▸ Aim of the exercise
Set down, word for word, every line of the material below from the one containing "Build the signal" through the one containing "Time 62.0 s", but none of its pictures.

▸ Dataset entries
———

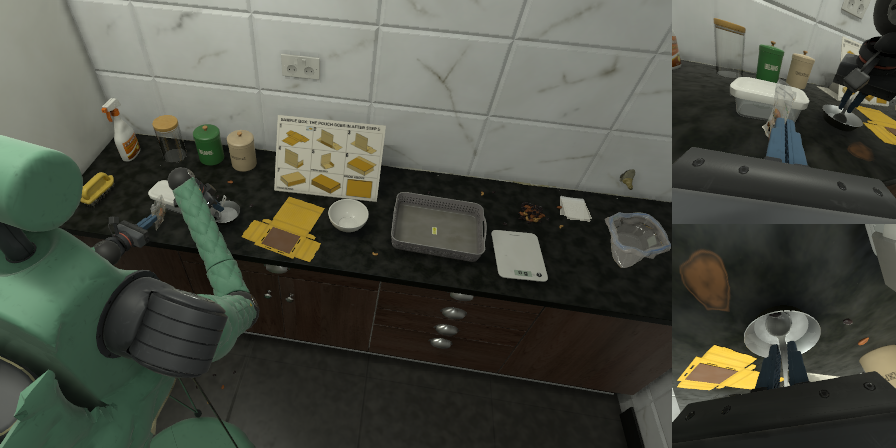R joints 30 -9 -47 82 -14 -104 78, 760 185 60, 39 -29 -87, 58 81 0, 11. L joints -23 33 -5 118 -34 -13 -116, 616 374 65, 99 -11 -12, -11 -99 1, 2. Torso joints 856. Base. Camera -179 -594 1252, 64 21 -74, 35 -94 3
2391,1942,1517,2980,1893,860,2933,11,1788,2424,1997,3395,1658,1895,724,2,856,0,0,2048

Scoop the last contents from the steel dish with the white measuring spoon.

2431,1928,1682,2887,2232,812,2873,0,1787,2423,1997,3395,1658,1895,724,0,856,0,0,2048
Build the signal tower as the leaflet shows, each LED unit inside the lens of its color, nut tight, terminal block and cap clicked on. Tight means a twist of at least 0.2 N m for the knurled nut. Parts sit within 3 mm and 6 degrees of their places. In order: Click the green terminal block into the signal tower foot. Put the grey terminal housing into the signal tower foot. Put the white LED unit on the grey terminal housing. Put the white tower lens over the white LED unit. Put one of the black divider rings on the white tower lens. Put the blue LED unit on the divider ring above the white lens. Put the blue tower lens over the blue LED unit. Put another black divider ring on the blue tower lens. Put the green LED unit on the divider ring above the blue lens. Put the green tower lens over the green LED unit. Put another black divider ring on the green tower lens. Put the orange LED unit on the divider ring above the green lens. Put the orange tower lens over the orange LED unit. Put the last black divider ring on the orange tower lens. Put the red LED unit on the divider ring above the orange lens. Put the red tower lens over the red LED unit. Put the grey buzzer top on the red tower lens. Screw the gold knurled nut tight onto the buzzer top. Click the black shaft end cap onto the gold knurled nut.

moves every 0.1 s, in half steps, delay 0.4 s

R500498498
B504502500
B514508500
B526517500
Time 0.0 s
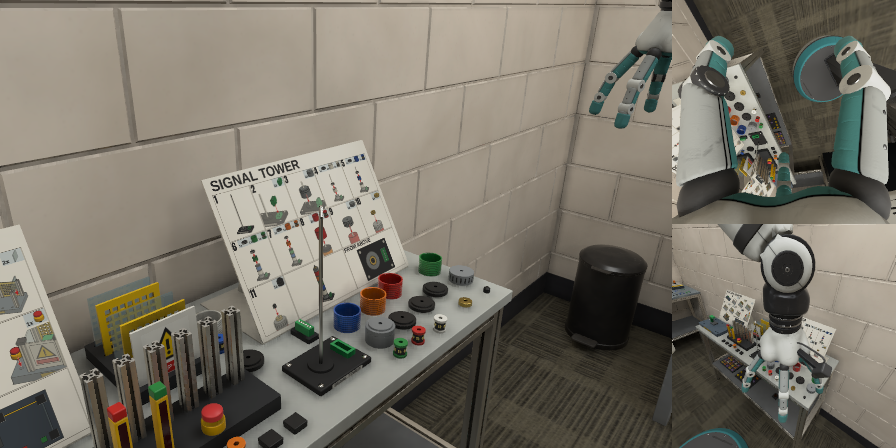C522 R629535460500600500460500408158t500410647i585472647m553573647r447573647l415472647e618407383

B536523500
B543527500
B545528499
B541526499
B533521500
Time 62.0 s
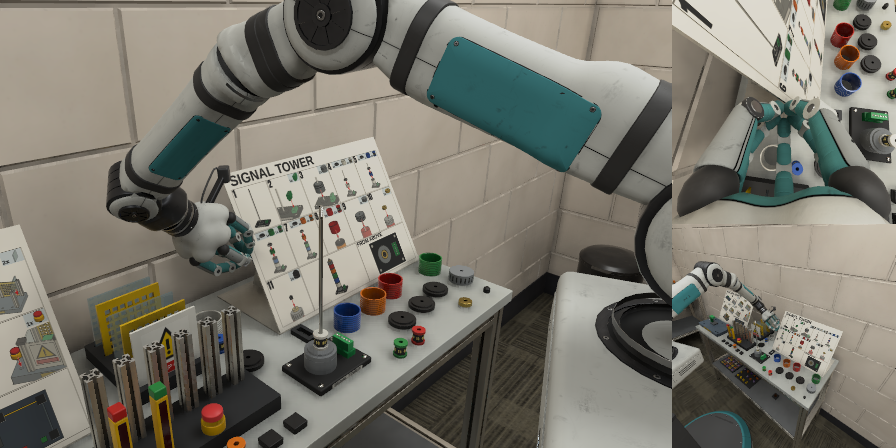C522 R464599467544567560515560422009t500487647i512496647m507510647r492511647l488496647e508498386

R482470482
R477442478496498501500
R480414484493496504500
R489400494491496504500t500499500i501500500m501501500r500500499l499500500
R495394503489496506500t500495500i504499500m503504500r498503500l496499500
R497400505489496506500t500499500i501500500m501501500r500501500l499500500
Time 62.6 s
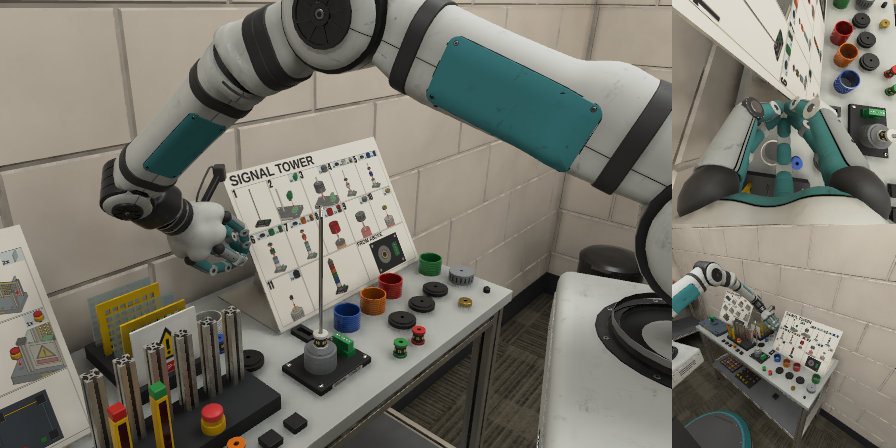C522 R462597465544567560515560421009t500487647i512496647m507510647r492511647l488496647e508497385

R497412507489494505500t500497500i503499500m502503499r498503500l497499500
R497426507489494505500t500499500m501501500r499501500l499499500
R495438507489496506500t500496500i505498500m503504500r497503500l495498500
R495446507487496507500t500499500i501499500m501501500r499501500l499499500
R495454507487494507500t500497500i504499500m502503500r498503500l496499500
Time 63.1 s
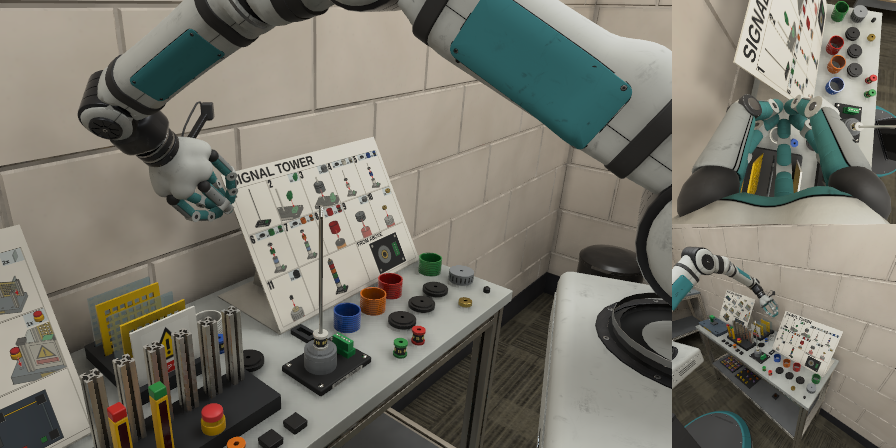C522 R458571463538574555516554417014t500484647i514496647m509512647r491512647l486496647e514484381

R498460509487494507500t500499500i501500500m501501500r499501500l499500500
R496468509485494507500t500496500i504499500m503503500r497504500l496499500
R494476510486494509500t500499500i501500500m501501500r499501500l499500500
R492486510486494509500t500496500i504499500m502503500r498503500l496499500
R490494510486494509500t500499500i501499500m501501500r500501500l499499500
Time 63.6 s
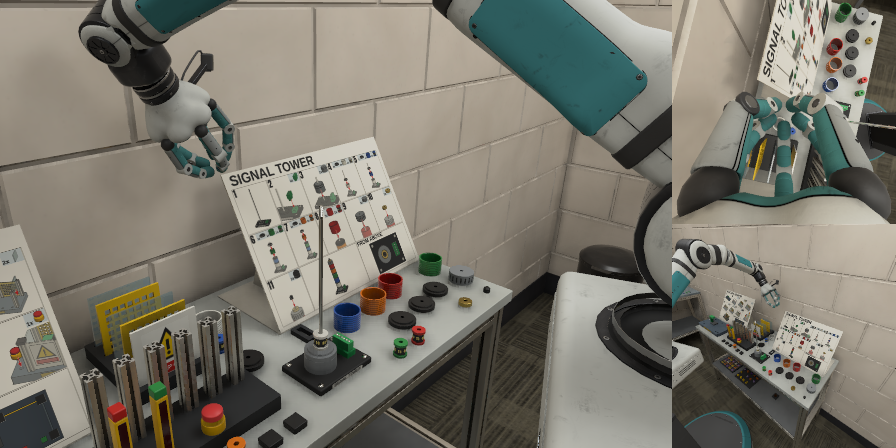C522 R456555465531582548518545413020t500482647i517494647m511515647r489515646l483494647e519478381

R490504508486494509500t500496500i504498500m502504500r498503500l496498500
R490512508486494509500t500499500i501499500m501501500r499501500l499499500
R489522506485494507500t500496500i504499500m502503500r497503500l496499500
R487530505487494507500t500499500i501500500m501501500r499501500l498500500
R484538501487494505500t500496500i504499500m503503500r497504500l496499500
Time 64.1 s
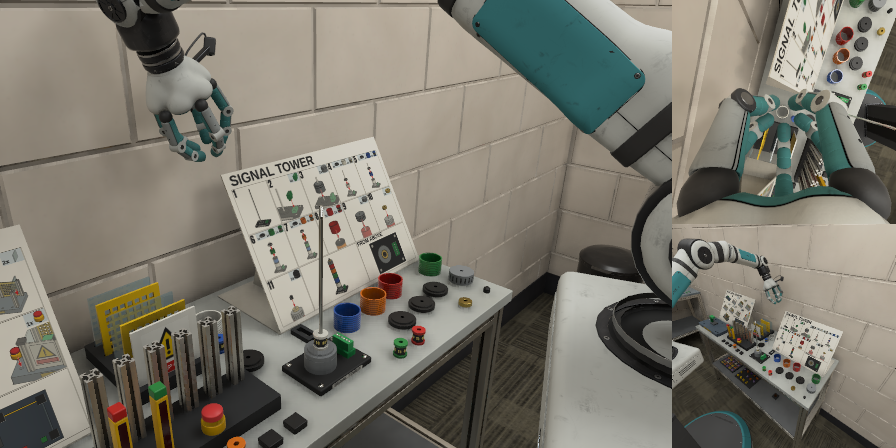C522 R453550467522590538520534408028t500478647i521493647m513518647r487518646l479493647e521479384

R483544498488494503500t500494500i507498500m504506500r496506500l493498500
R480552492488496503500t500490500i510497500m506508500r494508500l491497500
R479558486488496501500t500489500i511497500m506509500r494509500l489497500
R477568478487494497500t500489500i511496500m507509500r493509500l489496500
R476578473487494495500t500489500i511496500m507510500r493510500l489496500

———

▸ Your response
Build the signal tower as the leaflet shows, each LED unit inside the lens of its color, nut tight, terminal block and cap clicked on. Tight means a twist of at least 0.2 N m for the knurled nut. Parts sit within 3 mm and 6 degrees of their places. In order: Click the green terminal block into the signal tower foot. Put the grey terminal housing into the signal tower foot. Put the white LED unit on the grey terminal housing. Put the white tower lens over the white LED unit. Put one of the black divider rings on the white tower lens. Put the blue LED unit on the divider ring above the white lens. Put the blue tower lens over the blue LED unit. Put another black divider ring on the blue tower lens. Put the green LED unit on the divider ring above the blue lens. Put the green tower lens over the green LED unit. Put another black divider ring on the green tower lens. Put the orange LED unit on the divider ring above the green lens. Put the orange tower lens over the orange LED unit. Put the last black divider ring on the orange tower lens. Put the red LED unit on the divider ring above the orange lens. Put the red tower lens over the red LED unit. Put the grey buzzer top on the red tower lens. Screw the gold knurled nut tight onto the buzzer top. Click the black shaft end cap onto the gold knurled nut.

moves every 0.1 s, in half steps, delay 0.4 s

R500498498
B504502500
B514508500
B526517500
Time 0.0 s
C522 R629535460500600500460500408158t500410647i585472647m553573647r447573647l415472647e618407383

B536523500
B543527500
B545528499
B541526499
B533521500
Time 62.0 s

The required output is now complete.